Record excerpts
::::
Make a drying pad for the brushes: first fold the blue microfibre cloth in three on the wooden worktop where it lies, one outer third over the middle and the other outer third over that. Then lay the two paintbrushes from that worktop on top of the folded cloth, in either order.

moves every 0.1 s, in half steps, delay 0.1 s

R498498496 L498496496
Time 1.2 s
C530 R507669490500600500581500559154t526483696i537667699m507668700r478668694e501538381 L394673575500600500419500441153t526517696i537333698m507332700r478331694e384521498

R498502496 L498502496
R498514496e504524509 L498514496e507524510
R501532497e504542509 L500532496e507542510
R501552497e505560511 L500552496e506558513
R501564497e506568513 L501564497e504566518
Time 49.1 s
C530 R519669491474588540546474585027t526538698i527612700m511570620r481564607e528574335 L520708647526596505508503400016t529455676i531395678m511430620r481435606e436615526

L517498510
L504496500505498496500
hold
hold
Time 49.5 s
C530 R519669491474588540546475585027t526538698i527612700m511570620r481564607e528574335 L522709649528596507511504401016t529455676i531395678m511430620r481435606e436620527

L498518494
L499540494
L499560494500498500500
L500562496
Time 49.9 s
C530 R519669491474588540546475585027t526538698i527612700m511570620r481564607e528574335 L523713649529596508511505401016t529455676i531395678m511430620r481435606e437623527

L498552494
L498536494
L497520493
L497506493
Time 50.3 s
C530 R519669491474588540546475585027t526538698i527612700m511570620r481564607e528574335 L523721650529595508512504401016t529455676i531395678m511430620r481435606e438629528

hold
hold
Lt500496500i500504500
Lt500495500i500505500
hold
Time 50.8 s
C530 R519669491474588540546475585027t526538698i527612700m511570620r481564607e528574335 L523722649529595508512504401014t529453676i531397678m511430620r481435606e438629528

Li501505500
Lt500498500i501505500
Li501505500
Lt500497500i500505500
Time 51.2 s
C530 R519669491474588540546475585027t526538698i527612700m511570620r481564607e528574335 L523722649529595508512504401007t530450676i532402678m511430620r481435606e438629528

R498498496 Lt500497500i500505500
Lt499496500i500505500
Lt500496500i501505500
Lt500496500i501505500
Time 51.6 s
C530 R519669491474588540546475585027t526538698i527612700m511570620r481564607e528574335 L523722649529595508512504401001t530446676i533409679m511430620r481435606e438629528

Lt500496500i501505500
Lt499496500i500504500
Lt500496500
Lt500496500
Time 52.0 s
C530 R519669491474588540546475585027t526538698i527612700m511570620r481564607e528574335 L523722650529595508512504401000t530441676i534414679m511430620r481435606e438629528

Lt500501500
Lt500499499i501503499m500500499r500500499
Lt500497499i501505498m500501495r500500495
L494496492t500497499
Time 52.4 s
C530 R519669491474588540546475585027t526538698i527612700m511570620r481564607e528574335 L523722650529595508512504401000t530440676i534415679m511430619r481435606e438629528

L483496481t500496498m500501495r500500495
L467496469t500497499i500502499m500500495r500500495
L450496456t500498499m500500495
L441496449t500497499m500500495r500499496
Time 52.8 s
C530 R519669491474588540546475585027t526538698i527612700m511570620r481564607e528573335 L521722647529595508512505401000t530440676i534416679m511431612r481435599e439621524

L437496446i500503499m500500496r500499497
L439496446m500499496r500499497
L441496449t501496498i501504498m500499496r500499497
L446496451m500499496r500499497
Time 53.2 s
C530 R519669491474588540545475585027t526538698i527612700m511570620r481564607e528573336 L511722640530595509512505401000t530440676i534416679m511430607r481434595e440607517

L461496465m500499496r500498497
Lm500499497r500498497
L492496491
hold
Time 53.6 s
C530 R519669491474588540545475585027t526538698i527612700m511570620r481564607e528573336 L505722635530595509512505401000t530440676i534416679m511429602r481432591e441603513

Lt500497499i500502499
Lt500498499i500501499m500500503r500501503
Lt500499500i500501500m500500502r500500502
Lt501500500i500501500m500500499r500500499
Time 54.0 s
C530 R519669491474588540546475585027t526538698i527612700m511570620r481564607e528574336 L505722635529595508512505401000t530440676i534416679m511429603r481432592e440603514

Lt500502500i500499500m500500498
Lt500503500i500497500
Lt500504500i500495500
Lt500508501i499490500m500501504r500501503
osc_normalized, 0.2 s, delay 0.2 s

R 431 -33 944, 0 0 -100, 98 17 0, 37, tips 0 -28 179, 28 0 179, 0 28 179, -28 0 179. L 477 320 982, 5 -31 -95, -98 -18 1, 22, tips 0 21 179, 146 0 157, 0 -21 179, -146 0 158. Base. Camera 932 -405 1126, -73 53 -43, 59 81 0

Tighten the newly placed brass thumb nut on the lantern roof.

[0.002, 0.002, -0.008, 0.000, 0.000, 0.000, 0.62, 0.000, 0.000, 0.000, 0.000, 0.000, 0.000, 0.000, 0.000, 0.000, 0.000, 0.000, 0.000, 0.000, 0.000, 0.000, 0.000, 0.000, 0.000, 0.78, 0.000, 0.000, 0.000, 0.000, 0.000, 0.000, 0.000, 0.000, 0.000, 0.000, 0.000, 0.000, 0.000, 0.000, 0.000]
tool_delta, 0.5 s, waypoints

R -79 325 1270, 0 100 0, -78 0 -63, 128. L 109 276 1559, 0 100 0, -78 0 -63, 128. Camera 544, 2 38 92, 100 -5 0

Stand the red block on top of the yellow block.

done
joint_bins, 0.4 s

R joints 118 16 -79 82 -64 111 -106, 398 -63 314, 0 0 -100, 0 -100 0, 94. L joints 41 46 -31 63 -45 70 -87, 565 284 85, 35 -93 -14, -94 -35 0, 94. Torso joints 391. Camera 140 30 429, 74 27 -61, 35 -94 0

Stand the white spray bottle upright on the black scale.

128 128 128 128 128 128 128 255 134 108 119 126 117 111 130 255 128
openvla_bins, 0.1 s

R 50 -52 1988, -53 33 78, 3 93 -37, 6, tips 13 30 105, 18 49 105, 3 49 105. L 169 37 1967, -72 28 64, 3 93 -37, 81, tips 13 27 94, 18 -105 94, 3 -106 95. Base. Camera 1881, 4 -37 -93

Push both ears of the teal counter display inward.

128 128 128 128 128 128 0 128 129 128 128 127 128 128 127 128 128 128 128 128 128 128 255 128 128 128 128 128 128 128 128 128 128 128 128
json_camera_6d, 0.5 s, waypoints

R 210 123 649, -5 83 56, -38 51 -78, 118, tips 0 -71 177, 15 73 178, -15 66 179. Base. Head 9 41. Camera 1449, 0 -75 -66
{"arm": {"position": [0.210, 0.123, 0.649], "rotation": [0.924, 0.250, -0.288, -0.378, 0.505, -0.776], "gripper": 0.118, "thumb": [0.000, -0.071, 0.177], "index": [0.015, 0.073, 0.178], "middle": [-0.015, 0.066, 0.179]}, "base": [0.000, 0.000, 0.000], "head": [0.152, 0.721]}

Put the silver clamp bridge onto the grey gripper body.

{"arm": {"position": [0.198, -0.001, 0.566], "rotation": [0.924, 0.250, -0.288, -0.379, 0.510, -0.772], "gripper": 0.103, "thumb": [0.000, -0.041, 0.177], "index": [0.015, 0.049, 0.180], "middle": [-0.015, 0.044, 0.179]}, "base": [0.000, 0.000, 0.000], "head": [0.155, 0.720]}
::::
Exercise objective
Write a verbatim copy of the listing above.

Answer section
Make a drying pad for the brushes: first fold the blue microfibre cloth in three on the wooden worktop where it lies, one outer third over the middle and the other outer third over that. Then lay the two paintbrushes from that worktop on top of the folded cloth, in either order.

moves every 0.1 s, in half steps, delay 0.1 s

R498498496 L498496496
Time 1.2 s
C530 R507669490500600500581500559154t526483696i537667699m507668700r478668694e501538381 L394673575500600500419500441153t526517696i537333698m507332700r478331694e384521498

R498502496 L498502496
R498514496e504524509 L498514496e507524510
R501532497e504542509 L500532496e507542510
R501552497e505560511 L500552496e506558513
R501564497e506568513 L501564497e504566518
Time 49.1 s
C530 R519669491474588540546474585027t526538698i527612700m511570620r481564607e528574335 L520708647526596505508503400016t529455676i531395678m511430620r481435606e436615526

L517498510
L504496500505498496500
hold
hold
Time 49.5 s
C530 R519669491474588540546475585027t526538698i527612700m511570620r481564607e528574335 L522709649528596507511504401016t529455676i531395678m511430620r481435606e436620527

L498518494
L499540494
L499560494500498500500
L500562496
Time 49.9 s
C530 R519669491474588540546475585027t526538698i527612700m511570620r481564607e528574335 L523713649529596508511505401016t529455676i531395678m511430620r481435606e437623527

L498552494
L498536494
L497520493
L497506493
Time 50.3 s
C530 R519669491474588540546475585027t526538698i527612700m511570620r481564607e528574335 L523721650529595508512504401016t529455676i531395678m511430620r481435606e438629528

hold
hold
Lt500496500i500504500
Lt500495500i500505500
hold
Time 50.8 s
C530 R519669491474588540546475585027t526538698i527612700m511570620r481564607e528574335 L523722649529595508512504401014t529453676i531397678m511430620r481435606e438629528

Li501505500
Lt500498500i501505500
Li501505500
Lt500497500i500505500
Time 51.2 s
C530 R519669491474588540546475585027t526538698i527612700m511570620r481564607e528574335 L523722649529595508512504401007t530450676i532402678m511430620r481435606e438629528

R498498496 Lt500497500i500505500
Lt499496500i500505500
Lt500496500i501505500
Lt500496500i501505500
Time 51.6 s
C530 R519669491474588540546475585027t526538698i527612700m511570620r481564607e528574335 L523722649529595508512504401001t530446676i533409679m511430620r481435606e438629528

Lt500496500i501505500
Lt499496500i500504500
Lt500496500
Lt500496500
Time 52.0 s
C530 R519669491474588540546475585027t526538698i527612700m511570620r481564607e528574335 L523722650529595508512504401000t530441676i534414679m511430620r481435606e438629528

Lt500501500
Lt500499499i501503499m500500499r500500499
Lt500497499i501505498m500501495r500500495
L494496492t500497499
Time 52.4 s
C530 R519669491474588540546475585027t526538698i527612700m511570620r481564607e528574335 L523722650529595508512504401000t530440676i534415679m511430619r481435606e438629528

L483496481t500496498m500501495r500500495
L467496469t500497499i500502499m500500495r500500495
L450496456t500498499m500500495
L441496449t500497499m500500495r500499496
Time 52.8 s
C530 R519669491474588540546475585027t526538698i527612700m511570620r481564607e528573335 L521722647529595508512505401000t530440676i534416679m511431612r481435599e439621524

L437496446i500503499m500500496r500499497
L439496446m500499496r500499497
L441496449t501496498i501504498m500499496r500499497
L446496451m500499496r500499497
Time 53.2 s
C530 R519669491474588540545475585027t526538698i527612700m511570620r481564607e528573336 L511722640530595509512505401000t530440676i534416679m511430607r481434595e440607517

L461496465m500499496r500498497
Lm500499497r500498497
L492496491
hold
Time 53.6 s
C530 R519669491474588540545475585027t526538698i527612700m511570620r481564607e528573336 L505722635530595509512505401000t530440676i534416679m511429602r481432591e441603513

Lt500497499i500502499
Lt500498499i500501499m500500503r500501503
Lt500499500i500501500m500500502r500500502
Lt501500500i500501500m500500499r500500499
Time 54.0 s
C530 R519669491474588540546475585027t526538698i527612700m511570620r481564607e528574336 L505722635529595508512505401000t530440676i534416679m511429603r481432592e440603514

Lt500502500i500499500m500500498
Lt500503500i500497500
Lt500504500i500495500
Lt500508501i499490500m500501504r500501503
osc_normalized, 0.2 s, delay 0.2 s

R 431 -33 944, 0 0 -100, 98 17 0, 37, tips 0 -28 179, 28 0 179, 0 28 179, -28 0 179. L 477 320 982, 5 -31 -95, -98 -18 1, 22, tips 0 21 179, 146 0 157, 0 -21 179, -146 0 158. Base. Camera 932 -405 1126, -73 53 -43, 59 81 0

Tighten the newly placed brass thumb nut on the lantern roof.

[0.002, 0.002, -0.008, 0.000, 0.000, 0.000, 0.62, 0.000, 0.000, 0.000, 0.000, 0.000, 0.000, 0.000, 0.000, 0.000, 0.000, 0.000, 0.000, 0.000, 0.000, 0.000, 0.000, 0.000, 0.000, 0.78, 0.000, 0.000, 0.000, 0.000, 0.000, 0.000, 0.000, 0.000, 0.000, 0.000, 0.000, 0.000, 0.000, 0.000, 0.000]
tool_delta, 0.5 s, waypoints

R -79 325 1270, 0 100 0, -78 0 -63, 128. L 109 276 1559, 0 100 0, -78 0 -63, 128. Camera 544, 2 38 92, 100 -5 0

Stand the red block on top of the yellow block.

done
joint_bins, 0.4 s

R joints 118 16 -79 82 -64 111 -106, 398 -63 314, 0 0 -100, 0 -100 0, 94. L joints 41 46 -31 63 -45 70 -87, 565 284 85, 35 -93 -14, -94 -35 0, 94. Torso joints 391. Camera 140 30 429, 74 27 -61, 35 -94 0

Stand the white spray bottle upright on the black scale.

128 128 128 128 128 128 128 255 134 108 119 126 117 111 130 255 128
openvla_bins, 0.1 s

R 50 -52 1988, -53 33 78, 3 93 -37, 6, tips 13 30 105, 18 49 105, 3 49 105. L 169 37 1967, -72 28 64, 3 93 -37, 81, tips 13 27 94, 18 -105 94, 3 -106 95. Base. Camera 1881, 4 -37 -93

Push both ears of the teal counter display inward.

128 128 128 128 128 128 0 128 129 128 128 127 128 128 127 128 128 128 128 128 128 128 255 128 128 128 128 128 128 128 128 128 128 128 128
json_camera_6d, 0.5 s, waypoints

R 210 123 649, -5 83 56, -38 51 -78, 118, tips 0 -71 177, 15 73 178, -15 66 179. Base. Head 9 41. Camera 1449, 0 -75 -66
{"arm": {"position": [0.210, 0.123, 0.649], "rotation": [0.924, 0.250, -0.288, -0.378, 0.505, -0.776], "gripper": 0.118, "thumb": [0.000, -0.071, 0.177], "index": [0.015, 0.073, 0.178], "middle": [-0.015, 0.066, 0.179]}, "base": [0.000, 0.000, 0.000], "head": [0.152, 0.721]}

Put the silver clamp bridge onto the grey gripper body.

{"arm": {"position": [0.198, -0.001, 0.566], "rotation": [0.924, 0.250, -0.288, -0.379, 0.510, -0.772], "gripper": 0.103, "thumb": [0.000, -0.041, 0.177], "index": [0.015, 0.049, 0.180], "middle": [-0.015, 0.044, 0.179]}, "base": [0.000, 0.000, 0.000], "head": [0.155, 0.720]}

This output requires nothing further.